In other
respects, his address was gallant, free, and unencumbered either by
pride or ceremony--far remote certainly from the charge either of
haughty coldness or forward impetuosity; and so far his father had
justly freed him from the marked faults which he ascribed to the
manners of the prince and his favourite Buckingham.
While the old earl presented his young acquaintance Lord Glenvarloch
to his son, as one whom he would have him love and honour, Nigel
marked the countenance of Lord Dalgarno closely, to see if he could
detect aught of that secret dislike which the king had, in one of his
broken expostulations, seemed to intimate, as arising from a clashing
of interests betwixt his new friend and the great Buckingham.
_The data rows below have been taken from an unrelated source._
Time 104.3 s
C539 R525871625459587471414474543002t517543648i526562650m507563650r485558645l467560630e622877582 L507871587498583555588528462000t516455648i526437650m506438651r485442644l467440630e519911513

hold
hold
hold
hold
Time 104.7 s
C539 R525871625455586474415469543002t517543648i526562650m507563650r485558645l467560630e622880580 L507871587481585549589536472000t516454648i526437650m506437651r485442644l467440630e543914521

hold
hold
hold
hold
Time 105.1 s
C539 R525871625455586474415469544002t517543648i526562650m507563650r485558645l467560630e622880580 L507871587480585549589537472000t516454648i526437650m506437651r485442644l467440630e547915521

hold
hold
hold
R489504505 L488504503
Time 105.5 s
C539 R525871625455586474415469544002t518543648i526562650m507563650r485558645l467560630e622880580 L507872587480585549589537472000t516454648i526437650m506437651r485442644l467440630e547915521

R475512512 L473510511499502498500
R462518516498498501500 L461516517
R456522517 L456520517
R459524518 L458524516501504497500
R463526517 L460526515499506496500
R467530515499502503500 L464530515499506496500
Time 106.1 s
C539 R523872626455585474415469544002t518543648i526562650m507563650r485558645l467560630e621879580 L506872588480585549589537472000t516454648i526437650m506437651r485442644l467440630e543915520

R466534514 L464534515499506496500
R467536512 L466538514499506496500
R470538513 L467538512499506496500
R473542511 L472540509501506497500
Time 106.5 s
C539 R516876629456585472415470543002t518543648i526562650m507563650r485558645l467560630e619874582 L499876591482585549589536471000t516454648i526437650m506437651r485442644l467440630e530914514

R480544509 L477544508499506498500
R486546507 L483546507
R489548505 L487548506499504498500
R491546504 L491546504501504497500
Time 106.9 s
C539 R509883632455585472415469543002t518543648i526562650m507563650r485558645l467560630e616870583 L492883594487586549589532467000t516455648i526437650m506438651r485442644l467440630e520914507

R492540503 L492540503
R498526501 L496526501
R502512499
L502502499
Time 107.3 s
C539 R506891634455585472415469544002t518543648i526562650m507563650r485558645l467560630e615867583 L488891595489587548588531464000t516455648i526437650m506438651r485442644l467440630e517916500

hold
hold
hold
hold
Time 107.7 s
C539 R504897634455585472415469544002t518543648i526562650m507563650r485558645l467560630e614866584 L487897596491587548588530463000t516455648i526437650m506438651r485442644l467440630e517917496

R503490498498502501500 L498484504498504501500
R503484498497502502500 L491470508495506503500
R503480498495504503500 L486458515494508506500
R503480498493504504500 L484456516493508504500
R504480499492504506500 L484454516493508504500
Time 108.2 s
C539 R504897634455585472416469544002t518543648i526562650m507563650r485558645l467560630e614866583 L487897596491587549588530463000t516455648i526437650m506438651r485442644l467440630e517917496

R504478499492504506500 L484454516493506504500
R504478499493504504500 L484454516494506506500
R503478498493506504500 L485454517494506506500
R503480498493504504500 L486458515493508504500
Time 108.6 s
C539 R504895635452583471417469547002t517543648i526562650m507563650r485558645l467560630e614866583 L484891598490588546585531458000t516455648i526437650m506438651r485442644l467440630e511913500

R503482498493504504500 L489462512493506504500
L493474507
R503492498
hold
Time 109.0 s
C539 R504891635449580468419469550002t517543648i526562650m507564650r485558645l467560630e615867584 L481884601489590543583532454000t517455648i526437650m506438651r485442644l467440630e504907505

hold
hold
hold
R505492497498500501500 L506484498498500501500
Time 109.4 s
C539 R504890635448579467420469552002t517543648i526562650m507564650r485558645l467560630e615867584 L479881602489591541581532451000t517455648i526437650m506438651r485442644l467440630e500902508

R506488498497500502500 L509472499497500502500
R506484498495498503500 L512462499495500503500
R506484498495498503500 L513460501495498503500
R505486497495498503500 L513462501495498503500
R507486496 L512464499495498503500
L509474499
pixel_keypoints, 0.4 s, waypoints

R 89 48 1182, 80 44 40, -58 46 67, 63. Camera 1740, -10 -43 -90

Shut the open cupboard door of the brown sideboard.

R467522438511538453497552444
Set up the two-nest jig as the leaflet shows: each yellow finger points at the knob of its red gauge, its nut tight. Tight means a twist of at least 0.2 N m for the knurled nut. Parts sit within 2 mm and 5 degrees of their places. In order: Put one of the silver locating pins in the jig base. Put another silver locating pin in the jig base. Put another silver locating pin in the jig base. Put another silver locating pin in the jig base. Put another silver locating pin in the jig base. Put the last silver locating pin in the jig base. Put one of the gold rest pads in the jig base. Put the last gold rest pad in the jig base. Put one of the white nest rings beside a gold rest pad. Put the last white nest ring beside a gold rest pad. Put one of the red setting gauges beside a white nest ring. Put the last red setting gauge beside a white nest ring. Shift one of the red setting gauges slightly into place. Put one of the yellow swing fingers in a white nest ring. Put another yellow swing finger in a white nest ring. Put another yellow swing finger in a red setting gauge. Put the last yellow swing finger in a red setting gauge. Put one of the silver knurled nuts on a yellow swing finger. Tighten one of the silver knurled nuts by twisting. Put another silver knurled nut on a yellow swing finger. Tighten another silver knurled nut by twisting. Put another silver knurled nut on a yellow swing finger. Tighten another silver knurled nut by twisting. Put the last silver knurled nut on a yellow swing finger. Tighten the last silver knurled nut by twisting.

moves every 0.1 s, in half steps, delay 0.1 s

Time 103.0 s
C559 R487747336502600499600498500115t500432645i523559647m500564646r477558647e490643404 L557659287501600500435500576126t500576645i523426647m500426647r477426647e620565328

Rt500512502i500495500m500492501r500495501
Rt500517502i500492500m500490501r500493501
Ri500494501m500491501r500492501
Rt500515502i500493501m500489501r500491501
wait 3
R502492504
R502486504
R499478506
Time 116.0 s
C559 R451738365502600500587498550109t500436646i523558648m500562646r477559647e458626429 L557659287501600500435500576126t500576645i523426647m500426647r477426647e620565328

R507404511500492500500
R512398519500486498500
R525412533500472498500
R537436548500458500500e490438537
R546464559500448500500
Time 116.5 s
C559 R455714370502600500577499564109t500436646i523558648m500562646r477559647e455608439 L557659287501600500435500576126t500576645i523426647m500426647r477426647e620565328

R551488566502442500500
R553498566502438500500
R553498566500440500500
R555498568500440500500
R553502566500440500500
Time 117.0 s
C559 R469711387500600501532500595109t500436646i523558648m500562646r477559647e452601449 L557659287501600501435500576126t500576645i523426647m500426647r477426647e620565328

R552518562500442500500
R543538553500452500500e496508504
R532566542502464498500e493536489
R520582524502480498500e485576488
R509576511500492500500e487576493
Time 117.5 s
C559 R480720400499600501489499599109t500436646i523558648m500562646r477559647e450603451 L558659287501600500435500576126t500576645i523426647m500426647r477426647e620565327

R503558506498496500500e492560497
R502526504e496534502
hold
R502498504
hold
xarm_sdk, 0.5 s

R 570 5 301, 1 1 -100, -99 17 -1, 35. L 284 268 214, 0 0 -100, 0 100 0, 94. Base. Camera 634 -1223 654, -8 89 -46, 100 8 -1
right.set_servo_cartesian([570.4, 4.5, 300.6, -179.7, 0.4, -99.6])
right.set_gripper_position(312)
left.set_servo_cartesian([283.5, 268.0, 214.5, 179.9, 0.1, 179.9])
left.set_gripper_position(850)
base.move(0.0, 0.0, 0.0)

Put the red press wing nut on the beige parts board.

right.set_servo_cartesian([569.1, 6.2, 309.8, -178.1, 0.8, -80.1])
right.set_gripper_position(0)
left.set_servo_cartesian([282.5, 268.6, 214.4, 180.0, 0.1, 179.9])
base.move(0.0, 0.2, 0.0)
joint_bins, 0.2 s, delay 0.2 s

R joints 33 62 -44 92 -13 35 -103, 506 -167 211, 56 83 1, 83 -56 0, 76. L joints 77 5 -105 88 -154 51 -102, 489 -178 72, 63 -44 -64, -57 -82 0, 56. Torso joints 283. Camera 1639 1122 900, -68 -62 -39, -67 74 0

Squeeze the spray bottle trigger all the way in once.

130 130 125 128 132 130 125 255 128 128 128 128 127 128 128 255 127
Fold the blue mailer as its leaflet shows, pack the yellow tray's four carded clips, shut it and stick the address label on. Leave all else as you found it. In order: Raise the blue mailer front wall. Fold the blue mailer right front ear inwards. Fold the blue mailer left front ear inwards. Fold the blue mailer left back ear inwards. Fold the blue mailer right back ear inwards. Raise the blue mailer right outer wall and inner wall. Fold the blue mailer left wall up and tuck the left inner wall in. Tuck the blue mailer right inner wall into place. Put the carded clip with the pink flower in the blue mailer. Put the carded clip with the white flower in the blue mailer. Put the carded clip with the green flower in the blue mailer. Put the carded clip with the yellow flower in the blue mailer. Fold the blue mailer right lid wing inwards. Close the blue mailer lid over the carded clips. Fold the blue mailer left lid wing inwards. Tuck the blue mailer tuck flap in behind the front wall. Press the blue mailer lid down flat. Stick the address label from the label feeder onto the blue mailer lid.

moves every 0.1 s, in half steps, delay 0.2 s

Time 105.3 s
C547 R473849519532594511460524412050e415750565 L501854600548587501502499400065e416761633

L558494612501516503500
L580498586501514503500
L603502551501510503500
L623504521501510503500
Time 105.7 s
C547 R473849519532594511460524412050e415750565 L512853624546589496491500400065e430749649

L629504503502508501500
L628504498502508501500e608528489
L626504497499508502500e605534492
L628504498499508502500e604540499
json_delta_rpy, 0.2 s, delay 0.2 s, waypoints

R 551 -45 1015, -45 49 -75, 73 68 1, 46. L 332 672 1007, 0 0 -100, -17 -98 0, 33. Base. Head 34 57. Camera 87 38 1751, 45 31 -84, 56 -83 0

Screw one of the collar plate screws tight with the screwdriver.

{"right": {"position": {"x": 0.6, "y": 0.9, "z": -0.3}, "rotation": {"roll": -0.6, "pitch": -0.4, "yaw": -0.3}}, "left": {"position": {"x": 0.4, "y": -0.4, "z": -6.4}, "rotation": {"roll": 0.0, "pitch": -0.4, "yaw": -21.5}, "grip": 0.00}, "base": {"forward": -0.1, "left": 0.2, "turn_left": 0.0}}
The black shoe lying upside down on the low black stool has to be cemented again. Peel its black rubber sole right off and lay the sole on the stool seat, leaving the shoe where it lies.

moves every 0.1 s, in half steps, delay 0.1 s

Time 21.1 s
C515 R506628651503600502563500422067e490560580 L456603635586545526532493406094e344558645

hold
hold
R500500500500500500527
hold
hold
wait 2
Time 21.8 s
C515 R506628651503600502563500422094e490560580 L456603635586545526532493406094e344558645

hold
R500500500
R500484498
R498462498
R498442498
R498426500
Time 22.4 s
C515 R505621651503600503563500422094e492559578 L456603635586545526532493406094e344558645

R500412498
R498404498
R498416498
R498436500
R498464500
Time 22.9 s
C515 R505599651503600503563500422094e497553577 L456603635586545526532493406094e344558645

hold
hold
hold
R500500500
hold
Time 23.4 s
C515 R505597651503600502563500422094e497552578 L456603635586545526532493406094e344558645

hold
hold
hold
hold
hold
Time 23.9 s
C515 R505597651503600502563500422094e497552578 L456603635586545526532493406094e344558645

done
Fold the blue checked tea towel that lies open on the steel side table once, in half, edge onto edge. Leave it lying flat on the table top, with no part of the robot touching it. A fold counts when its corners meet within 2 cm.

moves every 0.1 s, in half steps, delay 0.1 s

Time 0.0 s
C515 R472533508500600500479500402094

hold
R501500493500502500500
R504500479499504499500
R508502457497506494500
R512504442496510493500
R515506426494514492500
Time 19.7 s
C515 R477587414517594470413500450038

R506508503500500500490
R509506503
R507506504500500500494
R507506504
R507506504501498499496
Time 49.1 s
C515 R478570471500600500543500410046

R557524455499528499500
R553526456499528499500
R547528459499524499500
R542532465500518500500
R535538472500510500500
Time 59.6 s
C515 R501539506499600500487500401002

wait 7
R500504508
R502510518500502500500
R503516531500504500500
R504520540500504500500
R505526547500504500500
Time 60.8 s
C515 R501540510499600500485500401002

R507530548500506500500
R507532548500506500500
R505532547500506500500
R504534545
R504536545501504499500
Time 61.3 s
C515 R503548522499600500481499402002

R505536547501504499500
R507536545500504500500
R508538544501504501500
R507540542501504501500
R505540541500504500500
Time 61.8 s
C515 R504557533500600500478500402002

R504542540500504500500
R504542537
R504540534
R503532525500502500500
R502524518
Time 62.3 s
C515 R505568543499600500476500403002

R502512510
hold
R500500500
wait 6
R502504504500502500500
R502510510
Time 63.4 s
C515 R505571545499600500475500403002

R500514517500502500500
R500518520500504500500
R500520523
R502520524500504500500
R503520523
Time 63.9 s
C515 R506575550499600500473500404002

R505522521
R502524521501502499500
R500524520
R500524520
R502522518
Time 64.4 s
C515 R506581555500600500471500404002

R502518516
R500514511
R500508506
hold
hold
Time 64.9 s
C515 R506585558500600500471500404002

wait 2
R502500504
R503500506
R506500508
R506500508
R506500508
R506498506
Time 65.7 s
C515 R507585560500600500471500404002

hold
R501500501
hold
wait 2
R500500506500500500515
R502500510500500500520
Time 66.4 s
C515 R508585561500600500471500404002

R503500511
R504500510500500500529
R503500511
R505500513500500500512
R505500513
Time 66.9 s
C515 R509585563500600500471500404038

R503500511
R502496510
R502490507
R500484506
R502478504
But
nothing of this was visible; on the contrary, Lord Dalgarno received
his new acquaintance with the open frankness and courtesy which makes
conquest at once, when addressed to the feelings of an ingenuous young
man.
It need hardly be told that his open and friendly address met equally
ready and cheerful acceptation from Nigel Olifaunt. For many months,
and while a youth not much above two-and-twenty, he had been
restrained by circumstances from the conversation of his equals. When,
on his father's sudden death, he left the Low Countries for Scotland,
he had found himself involved, to all appearance inextricably, with
the details of the law, all of which threatened to end in the
alienation of the patrimony which should support his hereditary rank.